Он негромко смеётся. Утренний мороз нащипал ему лицо докрасна, и глаза у парня ясно горят. Слева от нас из кустов выглянул человек.
- Вот он! - сказал Егор и тихо крикнул: - Эй!
Человек тускло отозвался.
- У тебя рубаха чистая? - спросил тёзка. - Ты сними-ка её, ему надо голову-то перевязать.
Когда мы подошли к раненому, он сидел, охватя голову руками, и, сцепив зубы, тихо ныл:
- У-у-у, головушка моя!
Я снял рубаху, прохваченный холодом, немного оклемался от усталости и обрадовался, а то совестно было перед Егором за неё.
- Кость цела? - спрашивал Егор, осторожно снимая с головы раненого кровавую тряпицу.
- На ощупь - будто цела! Но только и болит голова! Вот болит!
Стоя на коленях, он подпирал скулы ладонями и держал голову, как чашку, до краёв наполненную.
- Я ему норовил в живот головой-то, а он отскочил, видно, да и секанул, дьявол!
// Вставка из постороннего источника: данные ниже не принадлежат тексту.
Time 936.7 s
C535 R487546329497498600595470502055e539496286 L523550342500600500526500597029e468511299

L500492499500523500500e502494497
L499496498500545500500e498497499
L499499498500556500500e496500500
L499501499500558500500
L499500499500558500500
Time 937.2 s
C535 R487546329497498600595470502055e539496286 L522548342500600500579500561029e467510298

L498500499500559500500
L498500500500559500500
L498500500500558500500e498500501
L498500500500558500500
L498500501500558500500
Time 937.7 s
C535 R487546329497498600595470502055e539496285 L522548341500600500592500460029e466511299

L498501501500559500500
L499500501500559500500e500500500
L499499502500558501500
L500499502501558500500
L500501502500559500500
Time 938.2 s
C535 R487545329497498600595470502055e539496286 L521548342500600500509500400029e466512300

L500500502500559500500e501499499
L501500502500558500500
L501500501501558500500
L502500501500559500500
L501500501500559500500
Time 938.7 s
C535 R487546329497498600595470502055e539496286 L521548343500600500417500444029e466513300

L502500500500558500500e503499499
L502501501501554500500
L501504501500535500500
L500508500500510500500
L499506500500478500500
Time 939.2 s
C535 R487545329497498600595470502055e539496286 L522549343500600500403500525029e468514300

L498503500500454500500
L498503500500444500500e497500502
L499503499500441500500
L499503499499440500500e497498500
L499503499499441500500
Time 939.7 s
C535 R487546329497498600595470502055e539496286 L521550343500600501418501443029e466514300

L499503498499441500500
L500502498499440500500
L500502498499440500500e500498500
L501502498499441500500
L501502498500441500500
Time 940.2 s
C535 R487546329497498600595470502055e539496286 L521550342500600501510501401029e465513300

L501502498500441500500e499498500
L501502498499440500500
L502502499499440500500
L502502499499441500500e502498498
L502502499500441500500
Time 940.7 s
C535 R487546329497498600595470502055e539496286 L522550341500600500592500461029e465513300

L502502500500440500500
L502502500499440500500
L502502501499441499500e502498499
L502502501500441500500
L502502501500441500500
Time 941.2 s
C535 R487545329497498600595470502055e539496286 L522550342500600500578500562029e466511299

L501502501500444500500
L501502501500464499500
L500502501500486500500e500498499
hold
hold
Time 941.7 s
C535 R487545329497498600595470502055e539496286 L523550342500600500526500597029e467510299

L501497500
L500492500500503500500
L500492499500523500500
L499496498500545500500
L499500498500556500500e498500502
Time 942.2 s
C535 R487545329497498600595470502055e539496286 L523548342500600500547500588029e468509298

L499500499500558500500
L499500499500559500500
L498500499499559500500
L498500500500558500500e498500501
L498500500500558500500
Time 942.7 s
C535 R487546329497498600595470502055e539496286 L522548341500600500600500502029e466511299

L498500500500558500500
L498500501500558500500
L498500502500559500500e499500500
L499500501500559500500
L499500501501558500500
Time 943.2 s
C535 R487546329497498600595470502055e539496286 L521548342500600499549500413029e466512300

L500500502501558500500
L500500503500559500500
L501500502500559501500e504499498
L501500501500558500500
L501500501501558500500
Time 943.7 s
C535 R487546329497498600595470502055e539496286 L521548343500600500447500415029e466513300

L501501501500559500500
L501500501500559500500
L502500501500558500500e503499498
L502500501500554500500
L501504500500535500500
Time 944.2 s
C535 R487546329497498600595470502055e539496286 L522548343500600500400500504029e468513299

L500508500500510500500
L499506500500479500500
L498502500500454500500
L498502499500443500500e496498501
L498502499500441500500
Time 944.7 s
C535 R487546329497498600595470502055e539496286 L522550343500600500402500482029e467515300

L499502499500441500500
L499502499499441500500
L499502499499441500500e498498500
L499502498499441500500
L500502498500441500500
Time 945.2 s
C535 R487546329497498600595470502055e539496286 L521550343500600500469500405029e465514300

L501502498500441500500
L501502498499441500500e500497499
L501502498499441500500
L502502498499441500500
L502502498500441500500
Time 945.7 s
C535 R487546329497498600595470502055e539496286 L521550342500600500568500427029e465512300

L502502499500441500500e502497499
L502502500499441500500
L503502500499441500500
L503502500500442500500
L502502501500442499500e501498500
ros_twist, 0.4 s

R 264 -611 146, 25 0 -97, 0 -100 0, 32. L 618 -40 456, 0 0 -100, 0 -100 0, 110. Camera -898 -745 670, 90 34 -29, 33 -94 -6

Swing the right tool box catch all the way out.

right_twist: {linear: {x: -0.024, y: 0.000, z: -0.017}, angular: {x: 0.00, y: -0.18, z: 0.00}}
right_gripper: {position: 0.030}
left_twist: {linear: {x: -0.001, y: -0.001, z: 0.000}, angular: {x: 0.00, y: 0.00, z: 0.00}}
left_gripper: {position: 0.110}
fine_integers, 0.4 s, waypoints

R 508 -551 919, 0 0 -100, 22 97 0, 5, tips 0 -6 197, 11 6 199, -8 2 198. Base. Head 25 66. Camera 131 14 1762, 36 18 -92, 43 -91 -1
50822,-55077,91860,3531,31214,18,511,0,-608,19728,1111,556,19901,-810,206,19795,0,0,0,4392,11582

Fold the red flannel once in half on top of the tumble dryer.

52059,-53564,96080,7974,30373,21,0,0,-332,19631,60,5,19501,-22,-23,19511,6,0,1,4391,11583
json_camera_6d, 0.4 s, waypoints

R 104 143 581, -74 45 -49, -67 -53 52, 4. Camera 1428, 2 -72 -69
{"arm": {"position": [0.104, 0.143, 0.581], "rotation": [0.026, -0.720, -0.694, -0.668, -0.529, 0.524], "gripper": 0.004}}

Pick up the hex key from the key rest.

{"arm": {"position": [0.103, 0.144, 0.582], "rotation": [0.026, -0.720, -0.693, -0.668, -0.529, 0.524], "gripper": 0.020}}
- Застрелился он - знаешь?
- Знаю! До смерти?
- Да!
- Ну - и хорошо! Что только с бабами выделывал он там - ай-яй! Словно и не человек это! Ты куда меня хочешь прятать?
Собирая покрытые инеем листья, Егор говорит:
- Я тебя только отведу, а спрячет другой. Вот лицо надо бы тебе вытереть.
Густо окрашенное запёкшейся кровью лицо Михайлы точно из железа: кровь застыла на нём ржавыми корками, рыжей маской.
Уже светло; видно, что и одёжа пораненного замёрзла, топырится и хрустит при его осторожных движениях. Егор отирает ему щёки сырыми листьями, больной трясётся весь, стучит зубами и тихонько бормочет:
- Спаси вас Христос, братья! А ежели попаду я начальству - оно меня запе-ечёт! Вы почему же такие добрые к людям-то?
Из голубых глаз больного медленно текут мутные слёзы.
Мне становится неловко от вопроса его, и Егор тоже смущённо смеётся.
- Ты иди, тёзка, - говорит он, - светло и всё такое, народ сейчас явится - иди!
- У-ух! - стонет раненый, покачивая головой, похожей па растрёпанный кочан капусты, а тёзка, посвистывая, старается - чистит ему лицо, как самовар.
Без дум, со смутной и тяжёлой грустью в сердце иду по дороге - предо мною в пасмурном небе тихо развёртывается серое, холодное утро. Всё вокруг устало за ночь, растрепалось, побледнело, зелёные ковры озимей покрыты пухом инея, деревья протягивают друг к другу голые сучья, они не достигают один другого и печально дрожат. Снега просит раздетая, озябшая земля, просит пышного белого покрова себе. Сошлись над нею тучи, цвета пепла и золы, и стоят неподвижно, томя её.